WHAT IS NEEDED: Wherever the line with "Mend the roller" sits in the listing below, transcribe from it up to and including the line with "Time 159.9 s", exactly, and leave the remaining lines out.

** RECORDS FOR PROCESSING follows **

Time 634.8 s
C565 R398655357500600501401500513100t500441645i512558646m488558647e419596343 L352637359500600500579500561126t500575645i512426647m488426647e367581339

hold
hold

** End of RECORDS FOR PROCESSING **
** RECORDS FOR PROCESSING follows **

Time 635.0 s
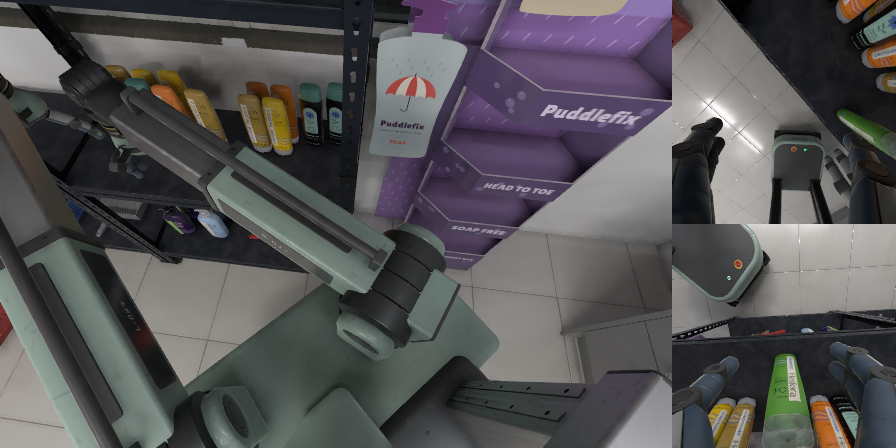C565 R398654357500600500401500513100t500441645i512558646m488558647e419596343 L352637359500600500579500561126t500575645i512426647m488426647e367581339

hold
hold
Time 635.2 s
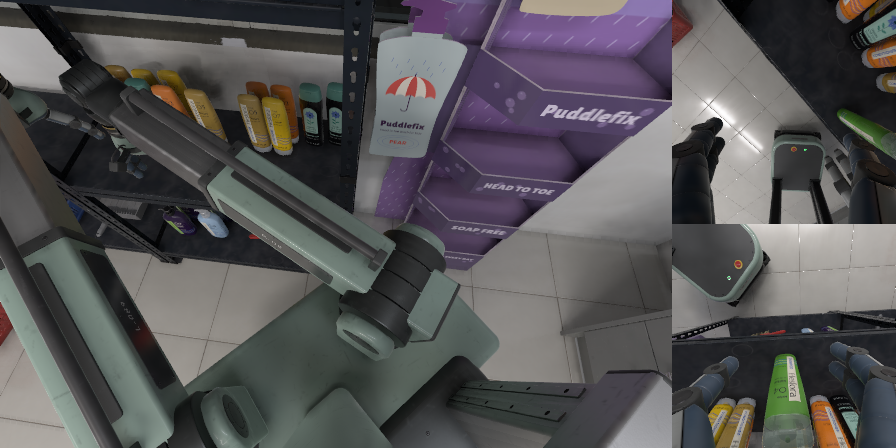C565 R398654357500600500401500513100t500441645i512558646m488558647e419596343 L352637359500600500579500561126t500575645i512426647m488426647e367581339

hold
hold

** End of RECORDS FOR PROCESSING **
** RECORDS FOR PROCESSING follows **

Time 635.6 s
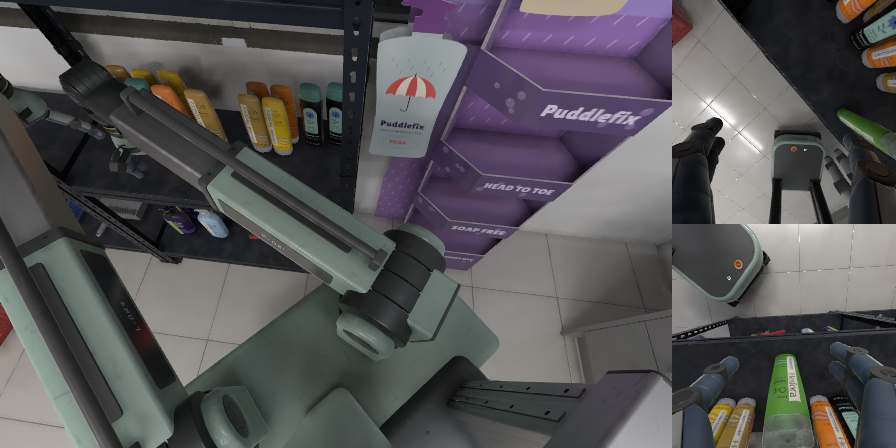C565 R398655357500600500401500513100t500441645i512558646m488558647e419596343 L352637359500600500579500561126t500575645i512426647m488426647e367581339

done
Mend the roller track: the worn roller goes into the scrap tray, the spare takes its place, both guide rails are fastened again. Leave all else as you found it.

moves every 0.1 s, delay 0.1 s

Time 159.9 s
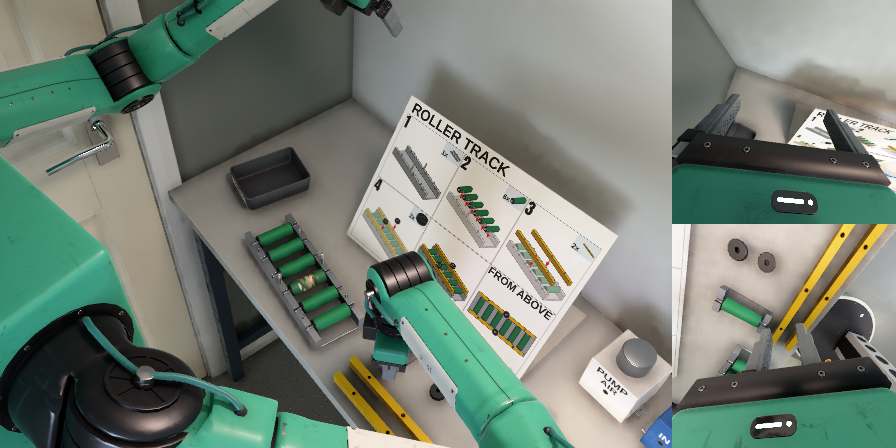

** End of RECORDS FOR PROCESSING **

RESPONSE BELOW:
Mend the roller track: the worn roller goes into the scrap tray, the spare takes its place, both guide rails are fastened again. Leave all else as you found it.

moves every 0.1 s, delay 0.1 s

Time 159.9 s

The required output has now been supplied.